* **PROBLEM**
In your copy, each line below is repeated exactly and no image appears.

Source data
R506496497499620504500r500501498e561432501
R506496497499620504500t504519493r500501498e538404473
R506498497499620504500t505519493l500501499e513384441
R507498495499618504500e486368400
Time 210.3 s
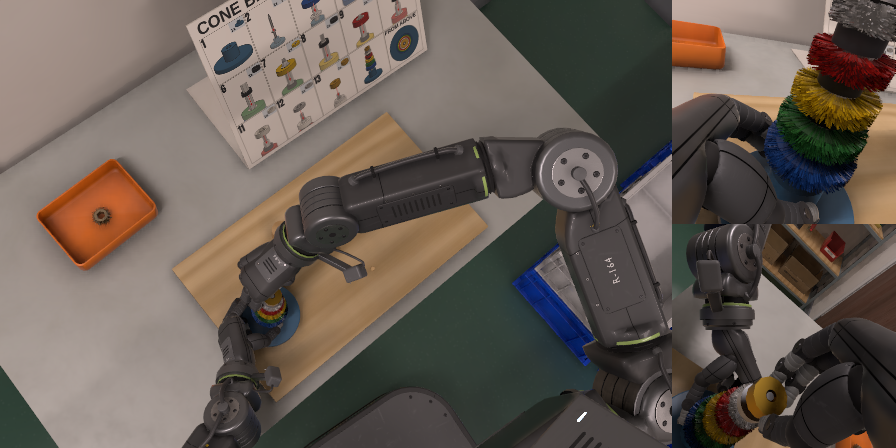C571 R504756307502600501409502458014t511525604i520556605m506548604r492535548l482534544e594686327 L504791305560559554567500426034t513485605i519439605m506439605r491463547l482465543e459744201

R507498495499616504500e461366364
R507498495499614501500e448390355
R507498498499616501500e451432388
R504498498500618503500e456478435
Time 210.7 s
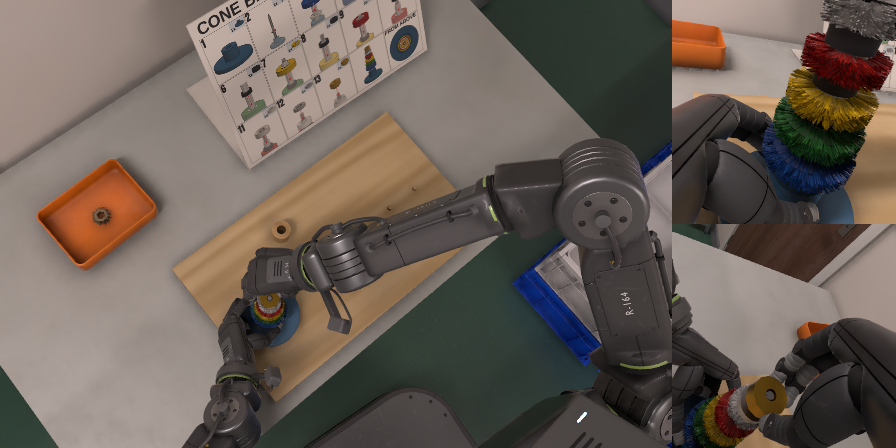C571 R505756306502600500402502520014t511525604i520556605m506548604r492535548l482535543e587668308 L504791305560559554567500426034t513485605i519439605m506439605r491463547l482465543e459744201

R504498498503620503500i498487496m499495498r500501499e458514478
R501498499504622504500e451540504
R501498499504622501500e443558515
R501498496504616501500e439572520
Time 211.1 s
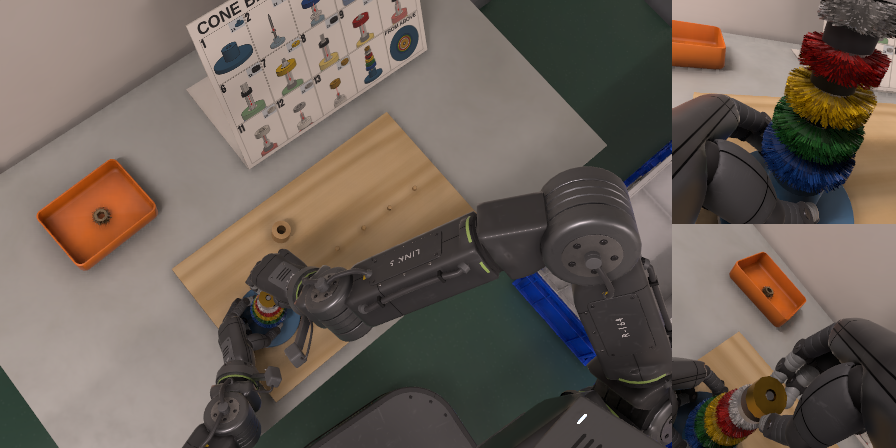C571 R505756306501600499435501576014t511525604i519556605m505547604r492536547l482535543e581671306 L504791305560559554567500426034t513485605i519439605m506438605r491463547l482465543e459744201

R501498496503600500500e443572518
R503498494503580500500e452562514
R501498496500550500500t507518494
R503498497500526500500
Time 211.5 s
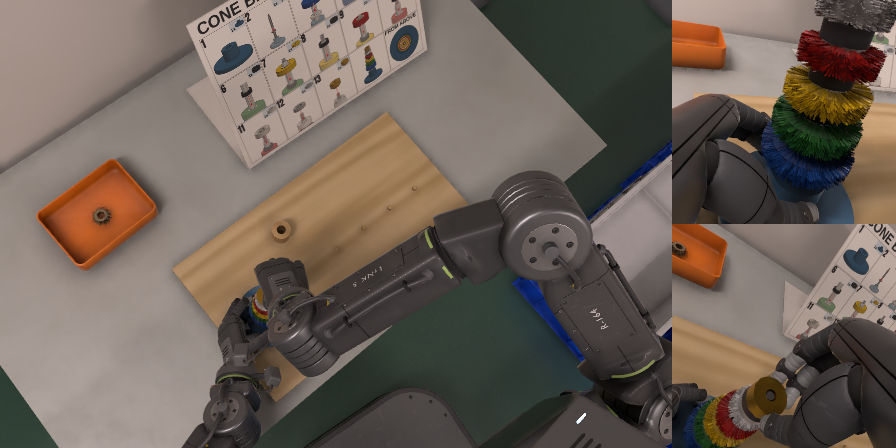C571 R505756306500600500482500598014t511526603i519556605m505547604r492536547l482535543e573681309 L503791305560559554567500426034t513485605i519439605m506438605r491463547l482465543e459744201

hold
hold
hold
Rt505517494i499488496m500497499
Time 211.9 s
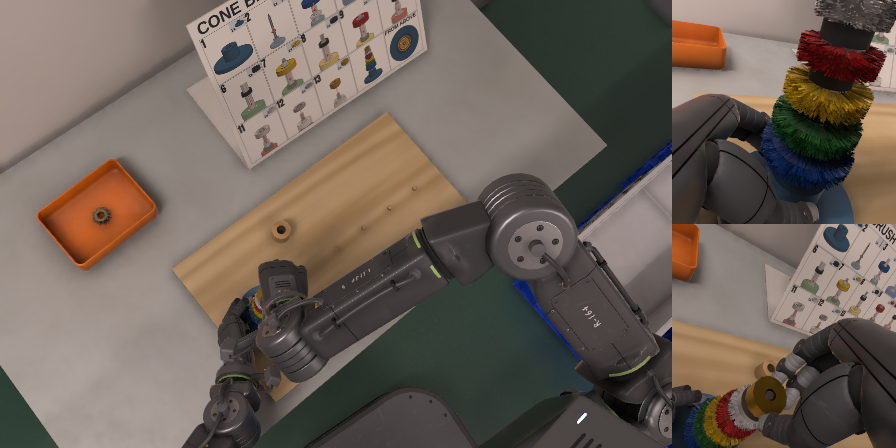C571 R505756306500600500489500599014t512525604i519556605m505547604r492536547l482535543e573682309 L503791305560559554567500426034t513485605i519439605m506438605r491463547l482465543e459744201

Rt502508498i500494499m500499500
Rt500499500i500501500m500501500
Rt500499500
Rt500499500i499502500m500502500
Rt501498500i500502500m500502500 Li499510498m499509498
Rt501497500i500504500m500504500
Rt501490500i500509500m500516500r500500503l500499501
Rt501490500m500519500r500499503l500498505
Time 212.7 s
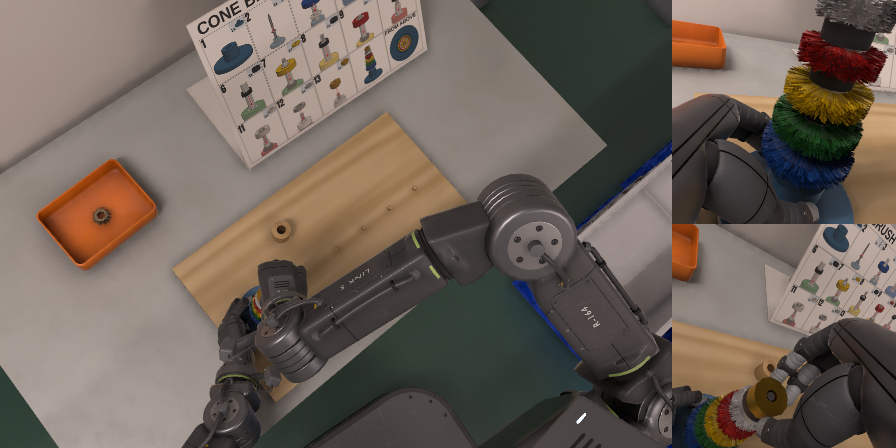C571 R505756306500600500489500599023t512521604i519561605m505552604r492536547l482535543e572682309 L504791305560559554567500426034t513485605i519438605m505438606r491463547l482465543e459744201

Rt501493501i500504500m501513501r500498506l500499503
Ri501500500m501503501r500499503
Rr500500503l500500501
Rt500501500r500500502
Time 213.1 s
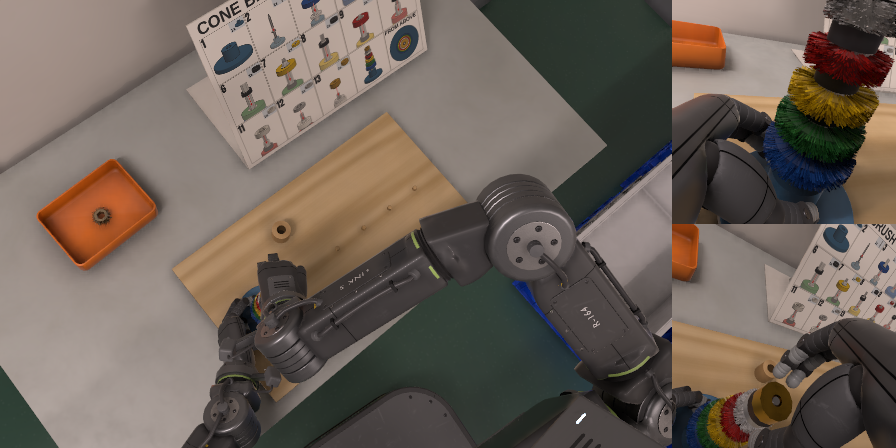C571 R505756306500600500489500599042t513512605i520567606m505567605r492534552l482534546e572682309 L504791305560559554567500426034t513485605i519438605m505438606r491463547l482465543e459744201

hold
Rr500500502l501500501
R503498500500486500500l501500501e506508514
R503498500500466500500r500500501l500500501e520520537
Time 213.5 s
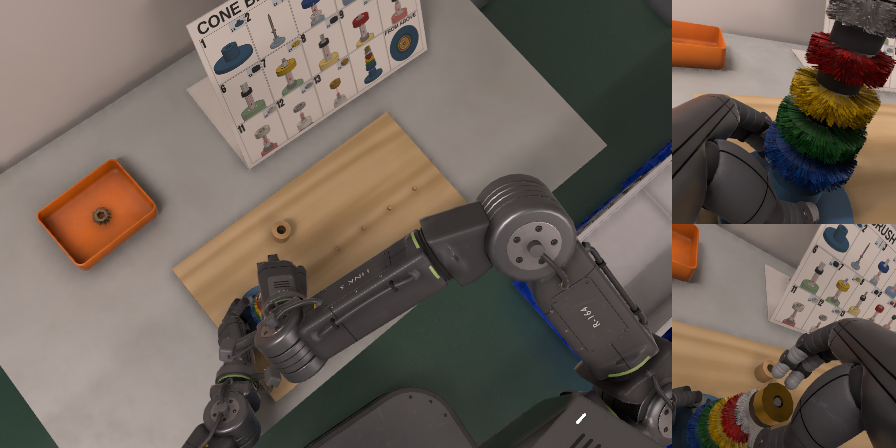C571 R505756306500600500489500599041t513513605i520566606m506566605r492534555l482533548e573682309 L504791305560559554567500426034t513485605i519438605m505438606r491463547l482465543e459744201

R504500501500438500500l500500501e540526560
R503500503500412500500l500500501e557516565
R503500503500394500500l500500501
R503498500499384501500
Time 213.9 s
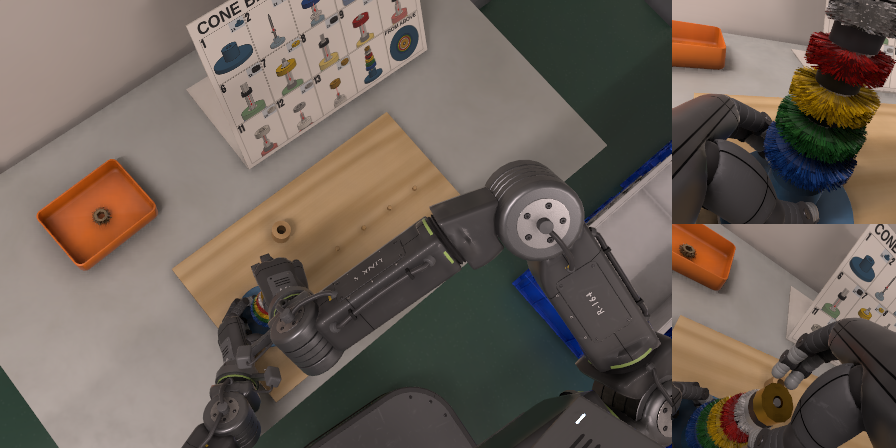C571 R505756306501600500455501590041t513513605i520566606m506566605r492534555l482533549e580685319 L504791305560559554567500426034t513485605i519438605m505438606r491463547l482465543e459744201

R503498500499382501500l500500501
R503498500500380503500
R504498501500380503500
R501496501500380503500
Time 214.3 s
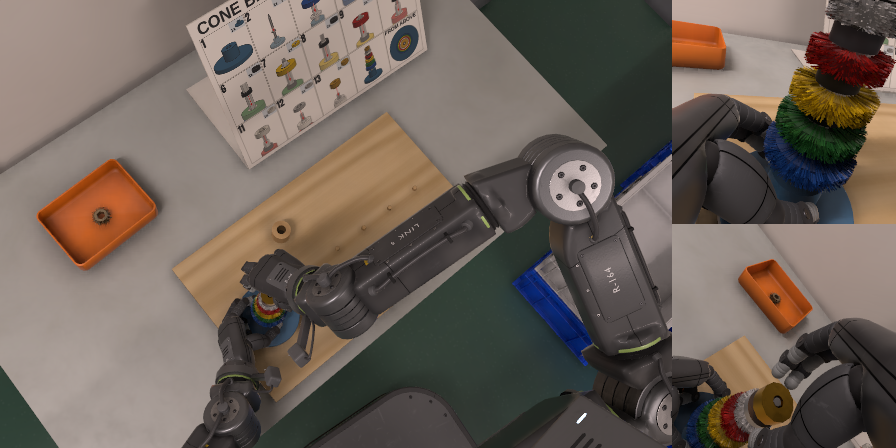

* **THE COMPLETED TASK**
R506496497499620504500r500501498e561432501
R506496497499620504500t504519493r500501498e538404473
R506498497499620504500t505519493l500501499e513384441
R507498495499618504500e486368400
Time 210.3 s
C571 R504756307502600501409502458014t511525604i520556605m506548604r492535548l482534544e594686327 L504791305560559554567500426034t513485605i519439605m506439605r491463547l482465543e459744201

R507498495499616504500e461366364
R507498495499614501500e448390355
R507498498499616501500e451432388
R504498498500618503500e456478435
Time 210.7 s
C571 R505756306502600500402502520014t511525604i520556605m506548604r492535548l482535543e587668308 L504791305560559554567500426034t513485605i519439605m506439605r491463547l482465543e459744201

R504498498503620503500i498487496m499495498r500501499e458514478
R501498499504622504500e451540504
R501498499504622501500e443558515
R501498496504616501500e439572520
Time 211.1 s
C571 R505756306501600499435501576014t511525604i519556605m505547604r492536547l482535543e581671306 L504791305560559554567500426034t513485605i519439605m506438605r491463547l482465543e459744201

R501498496503600500500e443572518
R503498494503580500500e452562514
R501498496500550500500t507518494
R503498497500526500500
Time 211.5 s
C571 R505756306500600500482500598014t511526603i519556605m505547604r492536547l482535543e573681309 L503791305560559554567500426034t513485605i519439605m506438605r491463547l482465543e459744201

hold
hold
hold
Rt505517494i499488496m500497499
Time 211.9 s
C571 R505756306500600500489500599014t512525604i519556605m505547604r492536547l482535543e573682309 L503791305560559554567500426034t513485605i519439605m506438605r491463547l482465543e459744201

Rt502508498i500494499m500499500
Rt500499500i500501500m500501500
Rt500499500
Rt500499500i499502500m500502500
Rt501498500i500502500m500502500 Li499510498m499509498
Rt501497500i500504500m500504500
Rt501490500i500509500m500516500r500500503l500499501
Rt501490500m500519500r500499503l500498505
Time 212.7 s
C571 R505756306500600500489500599023t512521604i519561605m505552604r492536547l482535543e572682309 L504791305560559554567500426034t513485605i519438605m505438606r491463547l482465543e459744201

Rt501493501i500504500m501513501r500498506l500499503
Ri501500500m501503501r500499503
Rr500500503l500500501
Rt500501500r500500502
Time 213.1 s
C571 R505756306500600500489500599042t513512605i520567606m505567605r492534552l482534546e572682309 L504791305560559554567500426034t513485605i519438605m505438606r491463547l482465543e459744201

hold
Rr500500502l501500501
R503498500500486500500l501500501e506508514
R503498500500466500500r500500501l500500501e520520537
Time 213.5 s
C571 R505756306500600500489500599041t513513605i520566606m506566605r492534555l482533548e573682309 L504791305560559554567500426034t513485605i519438605m505438606r491463547l482465543e459744201

R504500501500438500500l500500501e540526560
R503500503500412500500l500500501e557516565
R503500503500394500500l500500501
R503498500499384501500
Time 213.9 s
C571 R505756306501600500455501590041t513513605i520566606m506566605r492534555l482533549e580685319 L504791305560559554567500426034t513485605i519438605m505438606r491463547l482465543e459744201

R503498500499382501500l500500501
R503498500500380503500
R504498501500380503500
R501496501500380503500
Time 214.3 s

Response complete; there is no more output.